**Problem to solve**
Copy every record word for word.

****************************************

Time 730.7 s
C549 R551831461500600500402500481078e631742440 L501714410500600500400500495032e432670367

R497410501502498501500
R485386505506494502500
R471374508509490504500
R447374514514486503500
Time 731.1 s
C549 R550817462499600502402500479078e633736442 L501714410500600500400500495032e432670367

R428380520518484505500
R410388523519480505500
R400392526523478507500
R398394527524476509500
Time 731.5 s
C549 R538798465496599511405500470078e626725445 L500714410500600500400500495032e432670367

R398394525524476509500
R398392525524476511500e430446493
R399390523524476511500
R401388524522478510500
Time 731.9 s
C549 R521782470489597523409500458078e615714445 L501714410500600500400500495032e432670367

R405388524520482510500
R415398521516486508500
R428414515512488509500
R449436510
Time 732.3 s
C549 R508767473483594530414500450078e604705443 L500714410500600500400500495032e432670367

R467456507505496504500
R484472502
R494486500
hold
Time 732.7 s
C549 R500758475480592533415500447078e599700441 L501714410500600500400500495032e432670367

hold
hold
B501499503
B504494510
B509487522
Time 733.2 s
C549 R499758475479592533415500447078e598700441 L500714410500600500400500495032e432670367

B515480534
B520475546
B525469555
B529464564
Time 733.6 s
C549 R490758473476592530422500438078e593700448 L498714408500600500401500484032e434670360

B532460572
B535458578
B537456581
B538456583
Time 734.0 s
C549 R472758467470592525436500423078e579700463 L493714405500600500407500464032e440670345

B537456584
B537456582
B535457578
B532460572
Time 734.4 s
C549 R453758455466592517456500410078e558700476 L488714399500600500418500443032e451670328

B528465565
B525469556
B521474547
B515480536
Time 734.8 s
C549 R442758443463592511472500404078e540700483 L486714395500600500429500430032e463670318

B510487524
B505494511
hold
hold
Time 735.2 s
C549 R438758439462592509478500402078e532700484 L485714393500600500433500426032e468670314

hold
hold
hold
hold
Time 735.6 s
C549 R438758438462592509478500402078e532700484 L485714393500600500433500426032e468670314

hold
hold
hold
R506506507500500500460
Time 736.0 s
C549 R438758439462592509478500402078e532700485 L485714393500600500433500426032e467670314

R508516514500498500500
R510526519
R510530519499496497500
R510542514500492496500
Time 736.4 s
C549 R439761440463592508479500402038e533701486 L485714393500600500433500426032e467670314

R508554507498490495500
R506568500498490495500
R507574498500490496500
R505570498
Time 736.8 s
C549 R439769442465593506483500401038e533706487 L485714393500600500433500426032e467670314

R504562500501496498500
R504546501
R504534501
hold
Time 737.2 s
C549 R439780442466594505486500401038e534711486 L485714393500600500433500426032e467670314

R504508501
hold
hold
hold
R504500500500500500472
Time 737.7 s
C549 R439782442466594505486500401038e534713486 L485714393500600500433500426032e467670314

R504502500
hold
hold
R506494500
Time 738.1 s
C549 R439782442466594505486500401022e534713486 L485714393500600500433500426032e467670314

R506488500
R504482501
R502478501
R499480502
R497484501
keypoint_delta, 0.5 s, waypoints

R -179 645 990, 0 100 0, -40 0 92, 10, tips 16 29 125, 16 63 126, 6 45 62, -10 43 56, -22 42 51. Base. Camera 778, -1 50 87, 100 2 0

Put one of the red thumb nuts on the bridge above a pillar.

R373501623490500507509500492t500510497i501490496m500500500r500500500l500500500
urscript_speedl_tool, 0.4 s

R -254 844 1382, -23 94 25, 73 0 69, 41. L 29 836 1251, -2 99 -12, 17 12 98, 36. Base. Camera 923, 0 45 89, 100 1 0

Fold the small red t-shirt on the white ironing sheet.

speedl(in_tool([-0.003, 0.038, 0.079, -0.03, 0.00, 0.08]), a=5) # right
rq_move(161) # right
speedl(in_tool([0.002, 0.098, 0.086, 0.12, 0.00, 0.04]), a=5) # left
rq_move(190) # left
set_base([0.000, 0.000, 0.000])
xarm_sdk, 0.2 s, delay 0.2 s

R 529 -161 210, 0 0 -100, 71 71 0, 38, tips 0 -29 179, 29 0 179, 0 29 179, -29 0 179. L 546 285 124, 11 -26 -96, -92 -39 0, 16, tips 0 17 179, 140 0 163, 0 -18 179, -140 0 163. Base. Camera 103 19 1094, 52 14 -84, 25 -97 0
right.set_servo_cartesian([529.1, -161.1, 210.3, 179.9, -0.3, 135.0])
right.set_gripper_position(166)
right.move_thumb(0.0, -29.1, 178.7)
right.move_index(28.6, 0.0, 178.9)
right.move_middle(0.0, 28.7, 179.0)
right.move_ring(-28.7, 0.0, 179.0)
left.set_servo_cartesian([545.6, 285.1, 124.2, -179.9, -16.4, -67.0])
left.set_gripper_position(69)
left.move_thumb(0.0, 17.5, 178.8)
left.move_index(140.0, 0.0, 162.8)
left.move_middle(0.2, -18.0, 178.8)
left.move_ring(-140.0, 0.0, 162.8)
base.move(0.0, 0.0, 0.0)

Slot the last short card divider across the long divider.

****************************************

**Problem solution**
Time 730.7 s
C549 R551831461500600500402500481078e631742440 L501714410500600500400500495032e432670367

R497410501502498501500
R485386505506494502500
R471374508509490504500
R447374514514486503500
Time 731.1 s
C549 R550817462499600502402500479078e633736442 L501714410500600500400500495032e432670367

R428380520518484505500
R410388523519480505500
R400392526523478507500
R398394527524476509500
Time 731.5 s
C549 R538798465496599511405500470078e626725445 L500714410500600500400500495032e432670367

R398394525524476509500
R398392525524476511500e430446493
R399390523524476511500
R401388524522478510500
Time 731.9 s
C549 R521782470489597523409500458078e615714445 L501714410500600500400500495032e432670367

R405388524520482510500
R415398521516486508500
R428414515512488509500
R449436510
Time 732.3 s
C549 R508767473483594530414500450078e604705443 L500714410500600500400500495032e432670367

R467456507505496504500
R484472502
R494486500
hold
Time 732.7 s
C549 R500758475480592533415500447078e599700441 L501714410500600500400500495032e432670367

hold
hold
B501499503
B504494510
B509487522
Time 733.2 s
C549 R499758475479592533415500447078e598700441 L500714410500600500400500495032e432670367

B515480534
B520475546
B525469555
B529464564
Time 733.6 s
C549 R490758473476592530422500438078e593700448 L498714408500600500401500484032e434670360

B532460572
B535458578
B537456581
B538456583
Time 734.0 s
C549 R472758467470592525436500423078e579700463 L493714405500600500407500464032e440670345

B537456584
B537456582
B535457578
B532460572
Time 734.4 s
C549 R453758455466592517456500410078e558700476 L488714399500600500418500443032e451670328

B528465565
B525469556
B521474547
B515480536
Time 734.8 s
C549 R442758443463592511472500404078e540700483 L486714395500600500429500430032e463670318

B510487524
B505494511
hold
hold
Time 735.2 s
C549 R438758439462592509478500402078e532700484 L485714393500600500433500426032e468670314

hold
hold
hold
hold
Time 735.6 s
C549 R438758438462592509478500402078e532700484 L485714393500600500433500426032e468670314

hold
hold
hold
R506506507500500500460
Time 736.0 s
C549 R438758439462592509478500402078e532700485 L485714393500600500433500426032e467670314

R508516514500498500500
R510526519
R510530519499496497500
R510542514500492496500
Time 736.4 s
C549 R439761440463592508479500402038e533701486 L485714393500600500433500426032e467670314

R508554507498490495500
R506568500498490495500
R507574498500490496500
R505570498
Time 736.8 s
C549 R439769442465593506483500401038e533706487 L485714393500600500433500426032e467670314

R504562500501496498500
R504546501
R504534501
hold
Time 737.2 s
C549 R439780442466594505486500401038e534711486 L485714393500600500433500426032e467670314

R504508501
hold
hold
hold
R504500500500500500472
Time 737.7 s
C549 R439782442466594505486500401038e534713486 L485714393500600500433500426032e467670314

R504502500
hold
hold
R506494500
Time 738.1 s
C549 R439782442466594505486500401022e534713486 L485714393500600500433500426032e467670314

R506488500
R504482501
R502478501
R499480502
R497484501
keypoint_delta, 0.5 s, waypoints

R -179 645 990, 0 100 0, -40 0 92, 10, tips 16 29 125, 16 63 126, 6 45 62, -10 43 56, -22 42 51. Base. Camera 778, -1 50 87, 100 2 0

Put one of the red thumb nuts on the bridge above a pillar.

R373501623490500507509500492t500510497i501490496m500500500r500500500l500500500
urscript_speedl_tool, 0.4 s

R -254 844 1382, -23 94 25, 73 0 69, 41. L 29 836 1251, -2 99 -12, 17 12 98, 36. Base. Camera 923, 0 45 89, 100 1 0

Fold the small red t-shirt on the white ironing sheet.

speedl(in_tool([-0.003, 0.038, 0.079, -0.03, 0.00, 0.08]), a=5) # right
rq_move(161) # right
speedl(in_tool([0.002, 0.098, 0.086, 0.12, 0.00, 0.04]), a=5) # left
rq_move(190) # left
set_base([0.000, 0.000, 0.000])
xarm_sdk, 0.2 s, delay 0.2 s

R 529 -161 210, 0 0 -100, 71 71 0, 38, tips 0 -29 179, 29 0 179, 0 29 179, -29 0 179. L 546 285 124, 11 -26 -96, -92 -39 0, 16, tips 0 17 179, 140 0 163, 0 -18 179, -140 0 163. Base. Camera 103 19 1094, 52 14 -84, 25 -97 0
right.set_servo_cartesian([529.1, -161.1, 210.3, 179.9, -0.3, 135.0])
right.set_gripper_position(166)
right.move_thumb(0.0, -29.1, 178.7)
right.move_index(28.6, 0.0, 178.9)
right.move_middle(0.0, 28.7, 179.0)
right.move_ring(-28.7, 0.0, 179.0)
left.set_servo_cartesian([545.6, 285.1, 124.2, -179.9, -16.4, -67.0])
left.set_gripper_position(69)
left.move_thumb(0.0, 17.5, 178.8)
left.move_index(140.0, 0.0, 162.8)
left.move_middle(0.2, -18.0, 178.8)
left.move_ring(-140.0, 0.0, 162.8)
base.move(0.0, 0.0, 0.0)

Slot the last short card divider across the long divider.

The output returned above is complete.